Applicant Tracking Systems are services that graduate employers and even some recruitment sites use to manage job applications and the different stages of an interview process.

For me and most graduates, Applicant Tracking Systems are Weapons of Mass Rejections.

According to job search services provider, Preptel, Applicant Tracking Systems are used by enterprises to manage their job openings. The initial screenings kill 75% of candidates’ chances of landing an interview as soon as they submit their resumes.

A further overview of how Applicant Tracking Systems work can be found in this excellent article on CIO.com 

Jon Ciampi, CEO of Preptel explains how Applicant Tracking Systems rank a resume’s relevance

Many job seekers and career experts think applicant tracking systems rely on keywords to determine the fit between a candidate’s resume and a specific job.

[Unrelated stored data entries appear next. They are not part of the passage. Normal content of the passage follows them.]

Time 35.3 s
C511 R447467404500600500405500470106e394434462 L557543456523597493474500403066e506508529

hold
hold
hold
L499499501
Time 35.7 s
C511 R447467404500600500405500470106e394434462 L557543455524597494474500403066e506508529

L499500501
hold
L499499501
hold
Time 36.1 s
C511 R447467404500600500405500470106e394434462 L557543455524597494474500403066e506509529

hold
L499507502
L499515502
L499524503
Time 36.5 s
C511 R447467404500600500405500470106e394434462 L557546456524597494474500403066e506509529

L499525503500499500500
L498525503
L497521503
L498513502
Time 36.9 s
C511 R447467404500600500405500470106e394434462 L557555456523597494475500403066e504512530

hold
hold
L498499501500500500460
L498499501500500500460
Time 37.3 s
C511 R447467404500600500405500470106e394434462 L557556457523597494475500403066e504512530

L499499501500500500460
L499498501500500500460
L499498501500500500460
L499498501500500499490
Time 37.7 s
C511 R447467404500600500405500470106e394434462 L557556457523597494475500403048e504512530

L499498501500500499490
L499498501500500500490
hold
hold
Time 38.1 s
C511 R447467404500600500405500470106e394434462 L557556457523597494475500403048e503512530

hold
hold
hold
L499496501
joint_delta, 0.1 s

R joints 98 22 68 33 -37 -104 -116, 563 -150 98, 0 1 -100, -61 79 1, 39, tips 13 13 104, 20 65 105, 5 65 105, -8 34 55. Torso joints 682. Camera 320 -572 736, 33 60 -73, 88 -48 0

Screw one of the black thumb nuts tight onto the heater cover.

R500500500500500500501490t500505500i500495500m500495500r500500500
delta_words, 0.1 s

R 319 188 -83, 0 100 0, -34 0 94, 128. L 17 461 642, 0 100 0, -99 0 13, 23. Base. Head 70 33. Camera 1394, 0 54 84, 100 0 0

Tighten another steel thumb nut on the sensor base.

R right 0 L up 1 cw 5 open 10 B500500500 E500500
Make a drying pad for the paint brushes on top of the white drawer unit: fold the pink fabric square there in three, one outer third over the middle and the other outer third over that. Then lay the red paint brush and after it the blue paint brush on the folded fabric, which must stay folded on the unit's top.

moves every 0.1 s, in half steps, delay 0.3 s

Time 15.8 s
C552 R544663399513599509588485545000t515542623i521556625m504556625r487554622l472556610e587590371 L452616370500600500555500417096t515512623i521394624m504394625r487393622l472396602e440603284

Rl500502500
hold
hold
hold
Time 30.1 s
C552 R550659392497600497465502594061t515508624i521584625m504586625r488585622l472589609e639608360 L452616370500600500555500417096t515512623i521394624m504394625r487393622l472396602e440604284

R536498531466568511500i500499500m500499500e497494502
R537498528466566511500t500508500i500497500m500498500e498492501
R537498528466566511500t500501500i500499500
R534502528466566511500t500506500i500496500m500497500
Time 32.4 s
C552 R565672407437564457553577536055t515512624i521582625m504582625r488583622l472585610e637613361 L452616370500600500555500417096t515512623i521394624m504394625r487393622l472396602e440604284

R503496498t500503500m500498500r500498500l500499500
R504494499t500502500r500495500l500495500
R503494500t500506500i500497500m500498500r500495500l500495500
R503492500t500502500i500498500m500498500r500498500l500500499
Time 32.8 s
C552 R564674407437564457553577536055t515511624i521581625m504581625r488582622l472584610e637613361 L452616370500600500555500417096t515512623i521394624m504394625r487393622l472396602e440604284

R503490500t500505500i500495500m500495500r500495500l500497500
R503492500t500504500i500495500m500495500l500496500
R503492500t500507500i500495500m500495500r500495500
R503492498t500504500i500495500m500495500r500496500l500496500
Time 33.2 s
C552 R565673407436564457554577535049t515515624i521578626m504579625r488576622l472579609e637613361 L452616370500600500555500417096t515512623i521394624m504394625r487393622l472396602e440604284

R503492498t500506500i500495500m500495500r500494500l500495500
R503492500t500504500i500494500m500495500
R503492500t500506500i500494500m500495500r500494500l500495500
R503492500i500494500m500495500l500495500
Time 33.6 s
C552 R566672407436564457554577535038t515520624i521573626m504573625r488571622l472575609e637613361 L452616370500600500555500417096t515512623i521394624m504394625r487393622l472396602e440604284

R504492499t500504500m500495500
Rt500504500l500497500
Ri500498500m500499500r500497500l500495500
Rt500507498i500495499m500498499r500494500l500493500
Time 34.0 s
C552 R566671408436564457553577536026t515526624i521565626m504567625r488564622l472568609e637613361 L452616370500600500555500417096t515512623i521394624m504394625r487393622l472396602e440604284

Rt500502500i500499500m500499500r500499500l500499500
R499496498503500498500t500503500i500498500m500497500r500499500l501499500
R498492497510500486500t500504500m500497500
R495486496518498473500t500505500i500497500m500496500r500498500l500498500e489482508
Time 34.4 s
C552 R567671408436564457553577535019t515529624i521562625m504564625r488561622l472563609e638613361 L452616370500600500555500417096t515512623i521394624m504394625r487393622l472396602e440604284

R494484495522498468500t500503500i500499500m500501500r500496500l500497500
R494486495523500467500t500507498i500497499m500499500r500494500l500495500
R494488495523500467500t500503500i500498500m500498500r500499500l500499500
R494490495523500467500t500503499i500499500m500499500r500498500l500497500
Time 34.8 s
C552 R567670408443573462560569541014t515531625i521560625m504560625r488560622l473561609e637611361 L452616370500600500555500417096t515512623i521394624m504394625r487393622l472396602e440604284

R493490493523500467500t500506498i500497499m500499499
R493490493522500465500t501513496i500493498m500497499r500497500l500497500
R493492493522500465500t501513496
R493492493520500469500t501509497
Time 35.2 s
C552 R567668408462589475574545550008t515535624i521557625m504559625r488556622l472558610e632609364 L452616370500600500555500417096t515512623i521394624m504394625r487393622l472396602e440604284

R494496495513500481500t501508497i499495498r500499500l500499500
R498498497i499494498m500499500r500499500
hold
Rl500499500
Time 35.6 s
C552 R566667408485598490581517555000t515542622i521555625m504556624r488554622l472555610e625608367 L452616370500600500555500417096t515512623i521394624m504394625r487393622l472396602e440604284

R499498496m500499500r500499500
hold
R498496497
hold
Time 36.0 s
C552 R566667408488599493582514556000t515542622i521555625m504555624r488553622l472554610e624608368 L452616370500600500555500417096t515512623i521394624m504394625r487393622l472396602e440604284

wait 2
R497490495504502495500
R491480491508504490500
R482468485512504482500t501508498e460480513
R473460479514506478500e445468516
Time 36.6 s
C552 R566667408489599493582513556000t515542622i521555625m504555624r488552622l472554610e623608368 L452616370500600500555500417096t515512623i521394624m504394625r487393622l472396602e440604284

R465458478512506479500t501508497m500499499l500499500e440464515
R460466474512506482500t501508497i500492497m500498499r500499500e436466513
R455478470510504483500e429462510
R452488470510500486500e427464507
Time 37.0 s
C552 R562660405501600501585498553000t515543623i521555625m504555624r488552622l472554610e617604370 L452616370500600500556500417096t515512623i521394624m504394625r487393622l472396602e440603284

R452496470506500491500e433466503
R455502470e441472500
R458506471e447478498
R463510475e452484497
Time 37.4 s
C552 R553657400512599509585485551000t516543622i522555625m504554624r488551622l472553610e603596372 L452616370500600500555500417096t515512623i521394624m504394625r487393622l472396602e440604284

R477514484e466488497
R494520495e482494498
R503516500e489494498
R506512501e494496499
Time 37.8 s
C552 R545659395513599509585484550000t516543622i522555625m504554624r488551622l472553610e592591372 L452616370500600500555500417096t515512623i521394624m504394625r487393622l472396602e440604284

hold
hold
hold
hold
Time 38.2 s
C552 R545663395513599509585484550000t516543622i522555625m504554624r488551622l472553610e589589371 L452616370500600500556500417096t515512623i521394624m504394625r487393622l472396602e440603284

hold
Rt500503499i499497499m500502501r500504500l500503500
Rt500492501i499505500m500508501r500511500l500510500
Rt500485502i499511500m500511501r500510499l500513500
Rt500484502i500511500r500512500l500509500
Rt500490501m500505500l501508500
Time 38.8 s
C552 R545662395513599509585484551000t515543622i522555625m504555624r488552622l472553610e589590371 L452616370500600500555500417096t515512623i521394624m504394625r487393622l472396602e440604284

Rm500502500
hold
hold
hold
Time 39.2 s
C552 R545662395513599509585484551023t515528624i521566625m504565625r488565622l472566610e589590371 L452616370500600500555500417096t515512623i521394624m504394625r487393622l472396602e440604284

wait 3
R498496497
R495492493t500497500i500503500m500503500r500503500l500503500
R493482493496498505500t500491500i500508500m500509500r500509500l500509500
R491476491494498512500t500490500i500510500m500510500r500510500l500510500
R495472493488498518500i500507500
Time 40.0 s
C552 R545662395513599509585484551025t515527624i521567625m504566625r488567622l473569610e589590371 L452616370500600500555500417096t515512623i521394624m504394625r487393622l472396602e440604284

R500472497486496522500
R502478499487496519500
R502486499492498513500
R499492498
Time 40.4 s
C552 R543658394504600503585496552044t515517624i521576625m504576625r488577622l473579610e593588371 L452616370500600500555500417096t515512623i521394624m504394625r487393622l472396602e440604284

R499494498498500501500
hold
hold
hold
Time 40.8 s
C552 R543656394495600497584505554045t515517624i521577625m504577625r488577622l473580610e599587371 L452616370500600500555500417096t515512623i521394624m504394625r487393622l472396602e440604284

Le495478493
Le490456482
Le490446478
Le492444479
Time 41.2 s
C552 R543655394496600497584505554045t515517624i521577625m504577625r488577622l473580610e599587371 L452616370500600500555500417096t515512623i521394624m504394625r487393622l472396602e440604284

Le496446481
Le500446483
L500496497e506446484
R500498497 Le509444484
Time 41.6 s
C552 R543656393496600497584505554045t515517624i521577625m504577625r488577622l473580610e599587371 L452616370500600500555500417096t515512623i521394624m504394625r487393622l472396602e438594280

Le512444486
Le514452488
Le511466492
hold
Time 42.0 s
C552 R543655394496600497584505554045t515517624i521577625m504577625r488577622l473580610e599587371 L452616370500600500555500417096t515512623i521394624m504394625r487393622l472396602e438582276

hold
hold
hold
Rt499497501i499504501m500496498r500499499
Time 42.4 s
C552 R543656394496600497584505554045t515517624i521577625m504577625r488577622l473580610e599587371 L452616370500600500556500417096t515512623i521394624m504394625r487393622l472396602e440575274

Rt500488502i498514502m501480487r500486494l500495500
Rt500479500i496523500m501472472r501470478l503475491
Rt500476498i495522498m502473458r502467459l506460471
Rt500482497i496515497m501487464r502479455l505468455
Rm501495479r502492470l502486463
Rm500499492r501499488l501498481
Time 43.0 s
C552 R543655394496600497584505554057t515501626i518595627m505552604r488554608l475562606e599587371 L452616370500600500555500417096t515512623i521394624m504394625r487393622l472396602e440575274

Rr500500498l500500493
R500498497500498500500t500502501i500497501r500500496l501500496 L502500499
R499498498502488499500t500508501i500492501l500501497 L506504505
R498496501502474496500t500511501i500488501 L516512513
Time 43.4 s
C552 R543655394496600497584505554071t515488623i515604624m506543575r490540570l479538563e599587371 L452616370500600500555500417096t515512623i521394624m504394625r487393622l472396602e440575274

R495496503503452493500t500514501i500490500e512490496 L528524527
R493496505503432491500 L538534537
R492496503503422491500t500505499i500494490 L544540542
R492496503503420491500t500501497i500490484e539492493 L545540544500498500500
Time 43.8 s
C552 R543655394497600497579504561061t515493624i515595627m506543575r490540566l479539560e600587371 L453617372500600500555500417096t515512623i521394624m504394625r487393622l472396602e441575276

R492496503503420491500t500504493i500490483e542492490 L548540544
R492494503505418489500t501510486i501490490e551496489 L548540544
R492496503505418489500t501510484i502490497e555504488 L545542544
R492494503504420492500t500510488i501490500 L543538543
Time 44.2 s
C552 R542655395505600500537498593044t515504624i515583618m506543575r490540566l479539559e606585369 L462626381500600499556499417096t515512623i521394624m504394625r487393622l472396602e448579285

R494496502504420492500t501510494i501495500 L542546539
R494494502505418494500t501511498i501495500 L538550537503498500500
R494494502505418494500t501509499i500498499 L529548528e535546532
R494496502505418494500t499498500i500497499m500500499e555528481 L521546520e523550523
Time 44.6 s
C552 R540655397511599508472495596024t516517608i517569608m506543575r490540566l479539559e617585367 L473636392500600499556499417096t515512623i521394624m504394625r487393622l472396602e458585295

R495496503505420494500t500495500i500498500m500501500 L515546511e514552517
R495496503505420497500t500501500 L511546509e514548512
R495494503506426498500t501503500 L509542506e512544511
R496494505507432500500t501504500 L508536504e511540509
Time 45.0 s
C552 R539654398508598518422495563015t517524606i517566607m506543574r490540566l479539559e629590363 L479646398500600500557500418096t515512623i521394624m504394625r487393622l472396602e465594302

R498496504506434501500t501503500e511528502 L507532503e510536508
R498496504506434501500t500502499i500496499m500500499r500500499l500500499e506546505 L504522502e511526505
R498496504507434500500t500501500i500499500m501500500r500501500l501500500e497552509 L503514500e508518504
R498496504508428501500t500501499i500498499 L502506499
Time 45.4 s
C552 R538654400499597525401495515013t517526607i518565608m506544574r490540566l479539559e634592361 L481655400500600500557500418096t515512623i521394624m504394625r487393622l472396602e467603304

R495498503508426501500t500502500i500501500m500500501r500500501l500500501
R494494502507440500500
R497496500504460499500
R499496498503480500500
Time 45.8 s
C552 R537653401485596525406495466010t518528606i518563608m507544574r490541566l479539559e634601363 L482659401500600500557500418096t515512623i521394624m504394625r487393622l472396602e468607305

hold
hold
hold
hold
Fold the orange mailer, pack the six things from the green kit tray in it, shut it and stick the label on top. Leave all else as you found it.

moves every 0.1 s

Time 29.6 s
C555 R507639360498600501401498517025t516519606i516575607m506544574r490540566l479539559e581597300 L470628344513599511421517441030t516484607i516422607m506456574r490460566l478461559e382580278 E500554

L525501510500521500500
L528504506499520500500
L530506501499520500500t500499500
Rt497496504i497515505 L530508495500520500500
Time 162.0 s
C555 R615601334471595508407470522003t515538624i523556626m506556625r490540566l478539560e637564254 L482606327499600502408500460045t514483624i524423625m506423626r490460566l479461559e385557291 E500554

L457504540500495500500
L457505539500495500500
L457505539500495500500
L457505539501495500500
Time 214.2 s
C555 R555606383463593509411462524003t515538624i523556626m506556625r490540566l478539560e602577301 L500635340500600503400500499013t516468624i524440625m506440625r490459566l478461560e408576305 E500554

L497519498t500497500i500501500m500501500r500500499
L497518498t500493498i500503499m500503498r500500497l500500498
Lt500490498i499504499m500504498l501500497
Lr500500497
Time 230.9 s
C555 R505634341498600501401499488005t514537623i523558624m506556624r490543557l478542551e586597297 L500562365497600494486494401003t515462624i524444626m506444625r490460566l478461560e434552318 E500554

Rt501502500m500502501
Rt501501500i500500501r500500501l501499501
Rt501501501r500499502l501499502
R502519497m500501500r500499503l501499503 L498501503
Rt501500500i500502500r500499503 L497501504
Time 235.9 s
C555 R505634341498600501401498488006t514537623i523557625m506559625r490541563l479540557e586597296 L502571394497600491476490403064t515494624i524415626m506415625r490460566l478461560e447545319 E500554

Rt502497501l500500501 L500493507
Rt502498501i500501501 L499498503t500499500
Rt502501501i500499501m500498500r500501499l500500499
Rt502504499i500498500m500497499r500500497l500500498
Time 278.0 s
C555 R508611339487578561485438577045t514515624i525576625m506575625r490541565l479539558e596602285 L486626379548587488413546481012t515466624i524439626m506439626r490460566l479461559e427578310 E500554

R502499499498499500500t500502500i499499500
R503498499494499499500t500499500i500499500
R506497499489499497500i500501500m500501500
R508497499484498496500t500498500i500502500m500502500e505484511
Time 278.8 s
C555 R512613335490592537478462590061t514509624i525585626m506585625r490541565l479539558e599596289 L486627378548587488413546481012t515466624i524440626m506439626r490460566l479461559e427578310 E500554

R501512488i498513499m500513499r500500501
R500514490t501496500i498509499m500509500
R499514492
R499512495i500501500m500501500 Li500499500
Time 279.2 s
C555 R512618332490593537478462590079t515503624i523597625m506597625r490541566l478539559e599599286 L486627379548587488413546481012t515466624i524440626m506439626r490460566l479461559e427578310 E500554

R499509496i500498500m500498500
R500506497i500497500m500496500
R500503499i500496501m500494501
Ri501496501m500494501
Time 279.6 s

They do their best to identify keywords in a job description that may be important to an employer or applicant tracking system, then they stuff these keywords in their resumes.

In fact, what matters most to applicant tracking systems is the uniqueness or “rarity” of the keyword or the keyword phrase, says Ciampi. That is, the keywords and phrases must be specific to a particular job ad. Applicant tracking systems, which “see” all job ads a company has ever published, determine which keywords and phrases in a specific job ad are unique to that job ad, says Ciampi.

The systems then develop a ranking based on how closely a job seeker’s resume matches each keyword and phrase and how many of the keyword phrases the job seeker’s resume has, he adds.

 

What are Applicant Tracking Systems

The figure below shows a typical process in an Applicant Tracking System. I have tried my best, but haven’t found a proper process diagram of an open Applicant Tracking System. But from my research and reading material, Applicant Tracking Systems can be generalised in the simple working process explained below.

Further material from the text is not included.